The eligible patients were then randomized one-to-one to intensive chemotherapy, and the following paradigm of intensive induction followed by intensive consolidation was followed as needed. And patients that received the aza-venetoclax received repeating cycles of azacitidine-venetoclax. And upon response, patients on both arms could come off and go to stem cell transplant, which we actually encouraged when able. 

In terms of the results, the patient populations on both arms were pretty equal. The median age was around 65. Most patients were male. The majority were adverse risk because of the eligibility criteria, but about somewhere around 30%, maybe a little bit less, a sizable minority had favorable intermediate risk disease. So a good proportion of these patients were also in that population. The event-free survival, which was the primary endpoint of this study, was superior for azacitidine and venetoclax, and significantly so. Even after multivariable analysis, looking at age, adverse risk profiles, as well as mutations, azacitidine and venetoclax remain protective of EFS. Overall survival, we’re presenting that it was not statistically significant. My opinion possibly related to a lot of crossover. This type of thing where you’re comparing a low-intensity regimen to a high-intensity regimen, you can’t really do a placebo control. So many patients who get intensive chemotherapy and do not respond to it ultimately go and receive azacitidine and venetoclax. So the interpretability of OS is challenging in that type of setting. 

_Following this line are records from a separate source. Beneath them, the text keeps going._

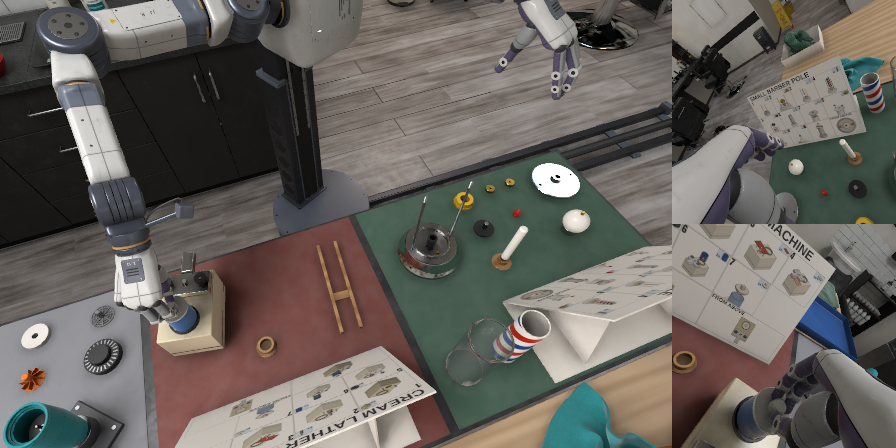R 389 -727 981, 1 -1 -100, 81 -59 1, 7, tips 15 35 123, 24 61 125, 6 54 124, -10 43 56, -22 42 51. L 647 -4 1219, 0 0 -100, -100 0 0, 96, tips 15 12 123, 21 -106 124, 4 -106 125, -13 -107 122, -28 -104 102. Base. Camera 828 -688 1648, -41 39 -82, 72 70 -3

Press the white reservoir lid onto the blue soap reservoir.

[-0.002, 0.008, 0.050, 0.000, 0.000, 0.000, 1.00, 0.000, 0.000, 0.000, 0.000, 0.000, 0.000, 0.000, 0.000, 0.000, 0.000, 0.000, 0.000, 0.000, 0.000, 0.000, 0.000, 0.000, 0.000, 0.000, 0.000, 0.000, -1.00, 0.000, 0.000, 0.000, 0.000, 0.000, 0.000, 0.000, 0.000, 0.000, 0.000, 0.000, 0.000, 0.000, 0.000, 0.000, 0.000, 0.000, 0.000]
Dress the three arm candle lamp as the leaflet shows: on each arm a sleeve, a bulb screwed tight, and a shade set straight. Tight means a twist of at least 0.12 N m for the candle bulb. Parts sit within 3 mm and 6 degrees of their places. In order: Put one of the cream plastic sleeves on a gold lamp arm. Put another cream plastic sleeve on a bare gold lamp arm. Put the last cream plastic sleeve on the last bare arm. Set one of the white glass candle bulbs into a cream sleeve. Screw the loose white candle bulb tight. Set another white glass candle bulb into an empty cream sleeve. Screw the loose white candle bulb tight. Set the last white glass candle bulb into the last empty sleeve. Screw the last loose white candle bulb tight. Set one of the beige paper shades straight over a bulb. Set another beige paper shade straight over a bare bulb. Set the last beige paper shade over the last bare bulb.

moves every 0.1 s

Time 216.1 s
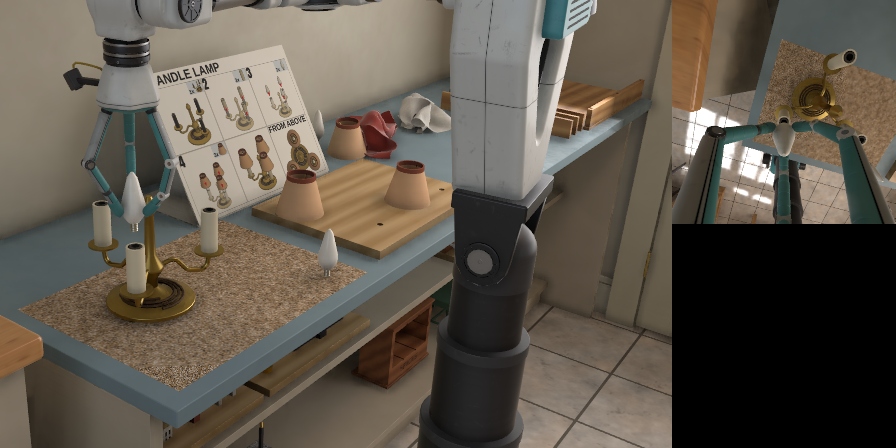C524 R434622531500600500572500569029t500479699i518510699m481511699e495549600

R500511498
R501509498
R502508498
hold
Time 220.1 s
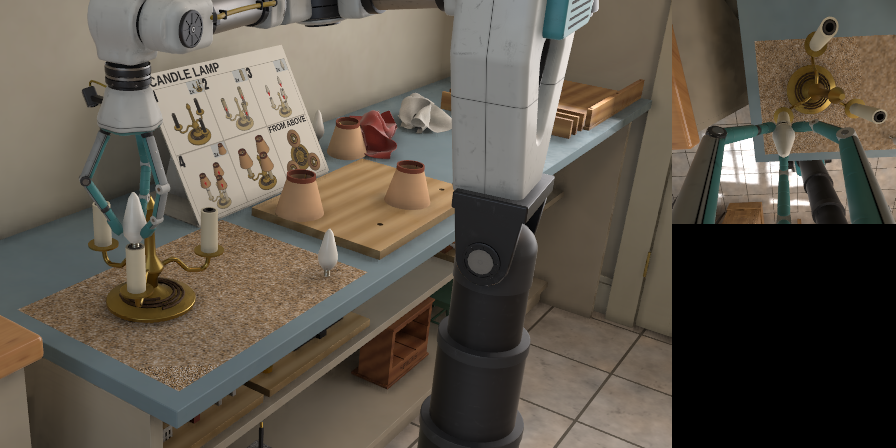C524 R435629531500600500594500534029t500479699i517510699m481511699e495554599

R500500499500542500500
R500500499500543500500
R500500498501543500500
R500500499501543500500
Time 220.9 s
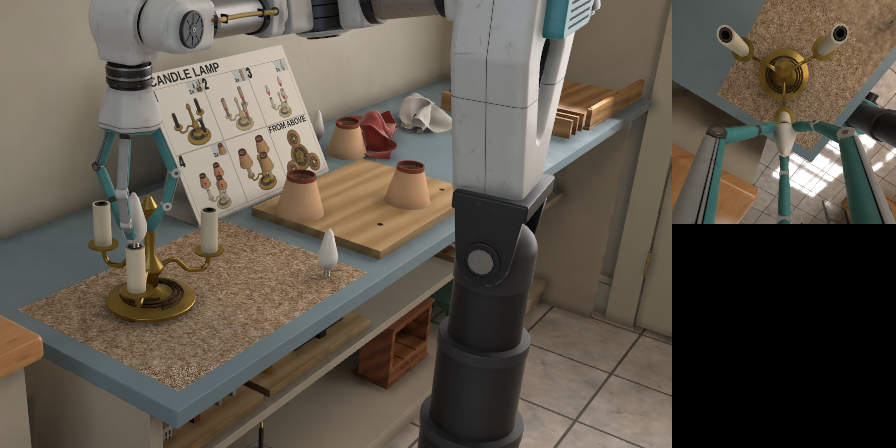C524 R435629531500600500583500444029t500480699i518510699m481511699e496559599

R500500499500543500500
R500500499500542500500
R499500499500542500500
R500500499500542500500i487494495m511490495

Response rates were quite impressive. Overall response for azacitidine and venetoclax significantly better. Composite remission significantly better. CR plus CRi significantly better. I’m sorry, CR plus CRh. CR by itself, numerically favoring azacitidine-venetoclax, but not significantly different. Transition to transplant. So patients who got azacitidine-venetoclax on study, more likely to go to transplant than those patients who received intensive chemotherapy which I believe is a very important secondary endpoint. Quality of life metrics anxiety depression all of those things significantly improved probably not surprising for patients who received azacitidine and venetoclax. Hospitalization metrics the duration the duration of time in the hospital, hospitalized, within the first index hospitalization as well as six months out, fewer for patients with azacitidine and venetoclax, also probably not surprising. Admission to the intensive care unit during the first 30 days: 10% for intensive chemo, zero for azacitidine and venetoclax. Dying, chance of dying within the first 60 days: 5% for intensive chemotherapy, zero for azacitidine venetoclax. 

So overall, when you look at all of this data together, I think in terms of both the primary endpoint EFS as well as tolerability and other important secondary endpoints, this supports the use of azacitidine and venetoclax in induction-eligible, traditionally transplant-eligible, intermediate adverse risk AML patients without a FLT3 mutation.